The PKC-specific inhibitor safingol (L-threo-dihydrosphingosine) and the PKC modulator, tissue plasminogen activator (TPA), have shown promising effects in phase I trials. First, safingol potentiated the effect of doxorubicin in a pilot phase I study in solid tumors. Although signs of clinical activity were observed in this study, it was not possible to definitively state whether this effect was from doxorubicin or from the combination therapy [106]. In addition, TPA treatment increased WBC and neutrophil counts toward the normal range in previously treated patients with solid tumors and depressed WBC [107].

Staurosporine is an alkaloid produced by Streptomyces bacteria, and is, like tamoxifen, a broad-spectrum kinase inhibitor [108], but with greater potency [95]. In fact, staurosporine is one of the most powerful PKC inhibitors in in vitro models [109]. However, its poor kinase selectivity hampered its further development, prompting efforts to synthesize more PKC-selective analogues.
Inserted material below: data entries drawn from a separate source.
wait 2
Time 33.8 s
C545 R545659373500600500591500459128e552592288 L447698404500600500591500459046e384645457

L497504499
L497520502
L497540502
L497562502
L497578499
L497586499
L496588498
Among these are 7-hydroxystaurosporine or UCN-01 [110] and N-benzoyl-staurosporine or CGP 41251 [111], which have less PKC-inhibitory activity than the parent compound, but a higher degree of PKC selectivity when assayed for inhibition of different kinases [112, 113]. These agents are not specific for particular PKC isoforms, but they inhibit the cPKCs more potently than the nPKCs, aPKCs, and PRKs [114, 115]. Due to considerable homology among the catalytic domains of different classes of kinases, UCN-01 and CGP 41251 are also able to inhibit the activity of certain cdks and their partner cyclins, inducing G1 arrest and apoptosis [116]. In fact, UCN-01 can be considered primarily an inhibitor of Chk1 protein kinase [117]. These agents can also reverse the multidrug-resistance phenotype of cancer cells [14, 23] and enhance the cytotoxicity of other anticancer drugs such as DNA-damaging agents and antimetabolites [118, 119]. They displayed encouraging preclinical antitumor activity and are currently under clinical evaluation, showing promising activity against malignant melanoma and several hematological malignancies [120].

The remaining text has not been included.